Open Security Controller allow us to automates deployment of virtualized network security functions, such as vIPS (virtual intrusion prevention) or vNGFW (virtual next generation firewalls). The project itself is driven under the Linux Foundation.

It makes it possible to separate duties between security admins and DevOps team, allowing the security team to work independently. OSC fits in conceptually between the security managers and multiple virtualized environments (such as OpenStack, containers, SDN Controllers, orchestration engines...) and security functions. Although, OSC is not meant (of course) to substitute physical security appliances in datacenters, its aim is to include security in the diverse virtualized environments, exclusively. Those security functions are intended to be deployed to protect the assets contained in a security group.

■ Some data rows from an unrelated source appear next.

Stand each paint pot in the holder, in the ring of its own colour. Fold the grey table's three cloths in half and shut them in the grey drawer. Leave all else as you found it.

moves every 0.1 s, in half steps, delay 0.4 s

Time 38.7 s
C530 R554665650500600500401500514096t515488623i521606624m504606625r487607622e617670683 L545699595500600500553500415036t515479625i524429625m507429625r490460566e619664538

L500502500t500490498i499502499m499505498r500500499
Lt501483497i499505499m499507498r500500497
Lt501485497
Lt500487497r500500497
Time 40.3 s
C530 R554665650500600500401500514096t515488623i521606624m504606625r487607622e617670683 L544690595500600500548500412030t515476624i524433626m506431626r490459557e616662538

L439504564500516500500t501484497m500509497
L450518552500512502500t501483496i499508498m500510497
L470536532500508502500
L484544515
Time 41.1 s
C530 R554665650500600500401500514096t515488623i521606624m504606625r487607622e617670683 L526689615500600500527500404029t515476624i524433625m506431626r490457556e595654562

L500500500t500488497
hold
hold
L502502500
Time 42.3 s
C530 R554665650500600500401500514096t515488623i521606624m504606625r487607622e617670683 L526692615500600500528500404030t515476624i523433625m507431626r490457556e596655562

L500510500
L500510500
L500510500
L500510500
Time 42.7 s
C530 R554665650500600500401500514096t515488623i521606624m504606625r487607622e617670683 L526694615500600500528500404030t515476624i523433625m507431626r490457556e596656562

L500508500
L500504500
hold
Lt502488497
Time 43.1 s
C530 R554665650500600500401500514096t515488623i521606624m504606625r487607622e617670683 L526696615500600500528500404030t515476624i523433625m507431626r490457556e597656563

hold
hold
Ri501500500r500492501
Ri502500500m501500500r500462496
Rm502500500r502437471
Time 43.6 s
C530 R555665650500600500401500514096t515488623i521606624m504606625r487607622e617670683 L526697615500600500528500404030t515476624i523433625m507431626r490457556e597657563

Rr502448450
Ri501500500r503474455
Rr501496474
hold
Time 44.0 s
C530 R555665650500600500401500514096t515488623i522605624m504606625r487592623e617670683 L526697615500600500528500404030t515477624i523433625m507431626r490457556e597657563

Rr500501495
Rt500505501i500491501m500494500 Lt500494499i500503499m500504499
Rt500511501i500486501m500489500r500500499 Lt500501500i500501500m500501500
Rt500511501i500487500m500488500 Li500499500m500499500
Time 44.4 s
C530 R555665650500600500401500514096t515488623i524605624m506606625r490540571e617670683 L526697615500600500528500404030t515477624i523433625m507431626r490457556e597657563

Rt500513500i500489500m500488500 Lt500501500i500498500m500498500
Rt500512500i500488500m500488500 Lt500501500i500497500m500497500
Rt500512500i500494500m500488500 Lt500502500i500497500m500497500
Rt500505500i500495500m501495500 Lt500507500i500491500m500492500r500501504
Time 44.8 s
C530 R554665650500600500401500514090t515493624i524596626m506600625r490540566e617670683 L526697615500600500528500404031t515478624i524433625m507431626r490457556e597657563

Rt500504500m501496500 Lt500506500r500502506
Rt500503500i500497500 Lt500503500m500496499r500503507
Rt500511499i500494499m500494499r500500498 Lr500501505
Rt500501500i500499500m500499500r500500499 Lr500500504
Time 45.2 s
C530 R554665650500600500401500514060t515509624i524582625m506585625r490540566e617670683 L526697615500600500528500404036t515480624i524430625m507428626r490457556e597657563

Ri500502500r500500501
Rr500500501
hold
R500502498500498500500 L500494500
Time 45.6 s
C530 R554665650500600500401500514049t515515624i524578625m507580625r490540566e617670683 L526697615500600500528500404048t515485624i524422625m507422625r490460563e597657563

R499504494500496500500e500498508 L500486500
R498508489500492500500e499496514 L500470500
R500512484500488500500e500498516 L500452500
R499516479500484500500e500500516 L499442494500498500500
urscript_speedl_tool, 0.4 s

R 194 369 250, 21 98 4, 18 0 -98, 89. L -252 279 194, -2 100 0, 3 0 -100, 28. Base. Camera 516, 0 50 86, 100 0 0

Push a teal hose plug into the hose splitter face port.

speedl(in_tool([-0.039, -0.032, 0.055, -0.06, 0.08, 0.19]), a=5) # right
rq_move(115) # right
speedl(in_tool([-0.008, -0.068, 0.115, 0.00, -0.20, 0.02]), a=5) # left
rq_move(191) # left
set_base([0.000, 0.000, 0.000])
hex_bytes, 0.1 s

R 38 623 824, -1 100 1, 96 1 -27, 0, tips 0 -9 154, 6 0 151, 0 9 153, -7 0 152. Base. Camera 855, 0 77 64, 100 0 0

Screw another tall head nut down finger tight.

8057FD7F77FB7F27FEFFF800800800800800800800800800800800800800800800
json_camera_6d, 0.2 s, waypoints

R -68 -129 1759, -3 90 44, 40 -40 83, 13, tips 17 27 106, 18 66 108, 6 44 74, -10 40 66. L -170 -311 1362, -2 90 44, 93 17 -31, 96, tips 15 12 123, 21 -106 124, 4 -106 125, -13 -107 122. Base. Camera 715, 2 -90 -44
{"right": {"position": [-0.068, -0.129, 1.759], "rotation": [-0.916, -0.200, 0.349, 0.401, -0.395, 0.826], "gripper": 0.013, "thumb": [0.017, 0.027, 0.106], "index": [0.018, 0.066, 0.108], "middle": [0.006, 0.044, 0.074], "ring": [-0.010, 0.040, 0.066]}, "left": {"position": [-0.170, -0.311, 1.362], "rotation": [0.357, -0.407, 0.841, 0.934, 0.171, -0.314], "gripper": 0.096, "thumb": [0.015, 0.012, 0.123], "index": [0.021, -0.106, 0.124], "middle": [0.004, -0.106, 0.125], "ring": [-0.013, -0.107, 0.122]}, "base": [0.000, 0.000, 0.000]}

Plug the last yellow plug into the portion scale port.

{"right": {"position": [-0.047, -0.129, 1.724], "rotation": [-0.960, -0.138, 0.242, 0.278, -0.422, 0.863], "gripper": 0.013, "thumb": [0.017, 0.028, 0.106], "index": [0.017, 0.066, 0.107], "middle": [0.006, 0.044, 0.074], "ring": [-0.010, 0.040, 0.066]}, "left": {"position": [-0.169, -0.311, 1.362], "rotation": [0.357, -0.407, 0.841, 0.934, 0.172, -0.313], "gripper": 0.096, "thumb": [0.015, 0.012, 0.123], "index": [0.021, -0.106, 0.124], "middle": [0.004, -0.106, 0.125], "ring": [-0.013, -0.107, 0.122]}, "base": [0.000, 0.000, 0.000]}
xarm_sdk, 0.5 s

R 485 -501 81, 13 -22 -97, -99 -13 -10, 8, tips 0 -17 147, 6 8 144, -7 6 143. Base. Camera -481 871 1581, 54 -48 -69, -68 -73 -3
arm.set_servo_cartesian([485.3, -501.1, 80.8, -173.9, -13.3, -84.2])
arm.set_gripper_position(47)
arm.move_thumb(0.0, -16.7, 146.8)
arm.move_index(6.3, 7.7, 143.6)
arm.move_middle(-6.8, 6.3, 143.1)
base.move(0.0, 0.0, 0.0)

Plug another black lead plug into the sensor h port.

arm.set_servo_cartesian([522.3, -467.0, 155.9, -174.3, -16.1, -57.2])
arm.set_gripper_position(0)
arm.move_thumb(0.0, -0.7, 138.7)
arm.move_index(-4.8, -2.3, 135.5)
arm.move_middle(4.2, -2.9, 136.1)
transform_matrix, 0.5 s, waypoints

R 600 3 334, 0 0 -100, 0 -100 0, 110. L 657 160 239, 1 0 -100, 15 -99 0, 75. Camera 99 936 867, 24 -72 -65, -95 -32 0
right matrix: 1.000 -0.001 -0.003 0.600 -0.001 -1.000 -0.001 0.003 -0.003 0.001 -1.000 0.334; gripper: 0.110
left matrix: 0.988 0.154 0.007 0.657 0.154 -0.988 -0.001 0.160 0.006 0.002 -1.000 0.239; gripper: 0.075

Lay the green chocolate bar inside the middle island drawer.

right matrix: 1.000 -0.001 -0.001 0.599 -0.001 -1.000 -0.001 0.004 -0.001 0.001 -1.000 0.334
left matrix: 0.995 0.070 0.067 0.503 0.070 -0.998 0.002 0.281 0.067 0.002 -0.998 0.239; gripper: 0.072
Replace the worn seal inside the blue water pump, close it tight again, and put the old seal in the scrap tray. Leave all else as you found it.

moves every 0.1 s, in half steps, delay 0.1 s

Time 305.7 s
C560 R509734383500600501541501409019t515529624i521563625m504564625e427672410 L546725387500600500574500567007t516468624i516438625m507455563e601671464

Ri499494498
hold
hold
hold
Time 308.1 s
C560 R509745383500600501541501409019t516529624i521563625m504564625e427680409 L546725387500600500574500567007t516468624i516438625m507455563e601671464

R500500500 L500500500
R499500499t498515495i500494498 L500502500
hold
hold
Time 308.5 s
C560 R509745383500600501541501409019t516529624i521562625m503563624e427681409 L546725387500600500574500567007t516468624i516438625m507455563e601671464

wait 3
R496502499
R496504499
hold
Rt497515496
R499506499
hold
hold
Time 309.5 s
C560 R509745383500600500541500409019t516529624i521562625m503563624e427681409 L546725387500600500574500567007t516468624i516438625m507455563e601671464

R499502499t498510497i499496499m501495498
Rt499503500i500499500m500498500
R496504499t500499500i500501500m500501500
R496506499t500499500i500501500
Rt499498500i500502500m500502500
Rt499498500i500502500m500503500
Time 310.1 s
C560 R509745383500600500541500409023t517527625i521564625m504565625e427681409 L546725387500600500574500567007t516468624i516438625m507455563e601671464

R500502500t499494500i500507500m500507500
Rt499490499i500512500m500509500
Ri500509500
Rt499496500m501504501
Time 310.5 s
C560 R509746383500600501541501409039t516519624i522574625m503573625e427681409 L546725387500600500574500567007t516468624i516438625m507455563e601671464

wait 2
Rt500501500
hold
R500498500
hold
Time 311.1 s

Oh! The OSC counts with a GUI and an API which allow the security administrator to define policies. But anyway, let's take a look at the architecture provided by official documentation:

Open Security Controller Architecture Details

As we can see, it works in conjunction with the SDN controller (implementing the SDN controller plugins to enable this integration), it doesn't replace it. Let's get to it.

For using OSC, we need communication to and from other services. SDN Controller to implement traffic redirection, Security Manager to enforce policies by applying security functions in a virtualized environmen. And now, this is where we get to OpenStack, as we need a virtualization provider. OpenStack is a cloud operating system

OpenStack's networking service includes standard security tools (see OpenStack Mitaka release for more info) but don't forget about our main point here, the OSC. Alternatively, OSC can be used in containarized workloads in Kubernetes using a proxy to Kubernetes API.

For more information on this, take a look at the official requirements. Once we are into this, we can perform protection of workloads on Openstack or Kubernetes. I'm still experimenting in this last option.

I hope you guys found useful learning about this tool.